Поезд начал сбавлять ход, Баканову стало хорошо слышно.

- Заруби себе, болван, на носу, - зло говорил Уткин, - если заявимся просто так, то какой с нами разговор? Кто мы с тобой? Герои ростовской каталажки, уголовные типы? Немцам нужны не такие, а чтоб с заслугами.

- Надо было сразу к ним податься, как только нас выпустили.

- Ну и что? Пришли бы два рецидивиста - эка радость. Это даже хорошо, что нас из тюряги прямо сюда. Некуда нас было девать - немец пер, вот и выпустили, вот и в армию послали. А оно и неплохо - тут мы и заработаем себе заслугу перед немцами.

- И никак нельзя иначе? - Баканов почувствовал, как Назаров поежился.

- Ты всю жизнь шавкой будешь, - презрительно отозвался Уткин. Фантазии у тебя нет и сила не буйствует, так - сморчок.

И Уткин сплюнул.

- Нет, без полковника нам нельзя, - через какое-то мгновение продолжил он. - Предъявим его документы, оружие, ордена - совсем другой разговор пойдет с нами.

- Не знаю, как и подступиться. Шуму будет! Зашухаримся...

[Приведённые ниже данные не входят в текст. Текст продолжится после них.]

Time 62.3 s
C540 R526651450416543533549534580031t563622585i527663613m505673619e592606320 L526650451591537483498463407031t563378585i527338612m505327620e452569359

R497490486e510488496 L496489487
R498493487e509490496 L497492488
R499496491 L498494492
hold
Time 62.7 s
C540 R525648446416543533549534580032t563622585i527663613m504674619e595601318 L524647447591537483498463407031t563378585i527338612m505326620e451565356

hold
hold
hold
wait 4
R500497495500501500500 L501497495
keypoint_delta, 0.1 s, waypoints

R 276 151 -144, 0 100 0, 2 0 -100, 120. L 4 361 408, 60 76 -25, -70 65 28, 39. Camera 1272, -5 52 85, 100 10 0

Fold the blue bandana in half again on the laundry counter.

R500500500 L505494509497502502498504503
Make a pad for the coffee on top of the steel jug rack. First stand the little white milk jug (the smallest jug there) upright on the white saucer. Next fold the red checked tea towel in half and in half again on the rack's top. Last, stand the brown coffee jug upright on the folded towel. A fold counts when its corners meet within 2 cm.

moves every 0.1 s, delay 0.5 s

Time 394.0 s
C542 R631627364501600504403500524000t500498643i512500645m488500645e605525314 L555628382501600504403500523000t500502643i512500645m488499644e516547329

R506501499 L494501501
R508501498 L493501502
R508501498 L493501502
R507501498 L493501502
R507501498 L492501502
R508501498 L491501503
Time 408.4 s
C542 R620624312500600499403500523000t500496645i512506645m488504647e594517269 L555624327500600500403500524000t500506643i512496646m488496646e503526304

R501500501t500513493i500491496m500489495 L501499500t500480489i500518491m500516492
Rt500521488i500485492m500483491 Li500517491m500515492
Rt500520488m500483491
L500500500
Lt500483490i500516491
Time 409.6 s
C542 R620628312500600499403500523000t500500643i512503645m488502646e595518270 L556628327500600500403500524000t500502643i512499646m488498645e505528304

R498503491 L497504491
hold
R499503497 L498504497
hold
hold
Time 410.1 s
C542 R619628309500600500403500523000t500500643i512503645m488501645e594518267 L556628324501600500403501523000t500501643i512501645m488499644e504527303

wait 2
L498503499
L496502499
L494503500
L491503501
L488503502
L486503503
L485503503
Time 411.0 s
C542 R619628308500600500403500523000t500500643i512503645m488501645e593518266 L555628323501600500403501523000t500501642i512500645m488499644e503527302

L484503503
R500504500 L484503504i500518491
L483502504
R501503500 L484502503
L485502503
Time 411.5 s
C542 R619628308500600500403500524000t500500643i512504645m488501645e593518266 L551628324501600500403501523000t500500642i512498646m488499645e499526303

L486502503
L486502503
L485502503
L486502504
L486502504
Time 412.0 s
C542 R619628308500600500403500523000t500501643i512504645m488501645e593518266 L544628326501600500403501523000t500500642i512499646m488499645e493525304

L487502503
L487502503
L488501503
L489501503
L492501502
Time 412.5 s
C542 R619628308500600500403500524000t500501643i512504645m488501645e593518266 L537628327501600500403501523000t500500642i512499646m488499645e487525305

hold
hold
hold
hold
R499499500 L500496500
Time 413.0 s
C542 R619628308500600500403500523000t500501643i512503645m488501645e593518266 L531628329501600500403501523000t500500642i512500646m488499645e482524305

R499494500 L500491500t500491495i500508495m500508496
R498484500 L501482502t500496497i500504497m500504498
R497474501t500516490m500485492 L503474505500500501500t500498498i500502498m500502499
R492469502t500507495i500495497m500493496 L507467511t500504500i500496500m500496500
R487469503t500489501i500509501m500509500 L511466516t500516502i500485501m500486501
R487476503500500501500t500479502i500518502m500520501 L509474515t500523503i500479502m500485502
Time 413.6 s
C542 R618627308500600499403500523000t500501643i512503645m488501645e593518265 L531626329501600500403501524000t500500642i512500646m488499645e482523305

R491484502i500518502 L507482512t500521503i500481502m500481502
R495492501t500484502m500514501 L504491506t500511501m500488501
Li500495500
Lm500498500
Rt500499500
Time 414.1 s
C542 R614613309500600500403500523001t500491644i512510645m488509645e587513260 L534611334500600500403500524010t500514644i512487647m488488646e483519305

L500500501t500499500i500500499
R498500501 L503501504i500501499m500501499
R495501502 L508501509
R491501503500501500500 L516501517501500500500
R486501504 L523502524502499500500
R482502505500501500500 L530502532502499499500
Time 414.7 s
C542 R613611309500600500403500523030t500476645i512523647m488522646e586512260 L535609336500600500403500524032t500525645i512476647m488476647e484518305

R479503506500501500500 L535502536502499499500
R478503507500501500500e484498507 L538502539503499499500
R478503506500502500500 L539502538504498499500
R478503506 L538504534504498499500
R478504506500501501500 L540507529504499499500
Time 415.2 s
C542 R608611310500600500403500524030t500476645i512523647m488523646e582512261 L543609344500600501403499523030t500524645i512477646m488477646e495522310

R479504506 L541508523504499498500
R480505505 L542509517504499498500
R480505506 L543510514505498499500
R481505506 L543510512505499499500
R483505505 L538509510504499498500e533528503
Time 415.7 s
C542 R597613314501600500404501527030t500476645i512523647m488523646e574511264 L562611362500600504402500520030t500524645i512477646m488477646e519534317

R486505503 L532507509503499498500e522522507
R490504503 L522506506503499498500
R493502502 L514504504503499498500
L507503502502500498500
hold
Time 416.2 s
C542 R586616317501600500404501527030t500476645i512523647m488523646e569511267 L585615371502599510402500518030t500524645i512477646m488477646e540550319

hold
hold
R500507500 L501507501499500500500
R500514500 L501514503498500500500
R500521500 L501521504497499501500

- Я же говорю - извилин у тебя совсем нет. К коменданту на станциях он как обычно ходит? Один ходит. Вот в этом и все дело. Подстережем его, и дальше так: в удобном месте подходим, я сразу бью по горлу, и орем, что вот, мол, сволочь, шпион немецкий, прикрылся званием и наградами. "Не погань советскую форму и ордена!" - и рву с него гимнастерку с документами и орденами, а ты не забудь пистолет.

- Сбежится толпа, - испуганно подсказал Назаров.

- Пусть. Только все надо делать быстро. Закричим: "Постерегите, товарищи, шпиона!", тебя пошлю за комендантом, а сам рванусь вроде за машиной...

Помолчали.

- На первый путь подают, к перрону, - произнес Уткин уже с другой стороны танка. Не уследив за их перемещениями, Баканов с тревогой подумал, что рискованно ему будет сразу покидать свой тайник. И когда движение прекратилось, он минуты три лежал, прислушиваясь к перронной суете, окрикам и разговорам, пытаясь из всех выделить голоса Уткина и его приятеля. Вспомнилось, дней двадцать назад они появились в полку, не скрывая, что война их "освободила", бахвалились знаменитым на весь Ростов воровским прошлым.

Баканов подполз к краю брезента, но неожиданно замер.

- Папаша, - сказал Уткин где-то внизу, с земли, - замечаю я, что пахнет керосином.

- Чего замечаешь? - удивленно отозвался хриплый голос.

- Уже третий служитель железной дороги, включая тебя, папаня, прошел в состоянии алкогольного возбуждения. И ни один не подумал о Красной Армии. Патриоты, называется!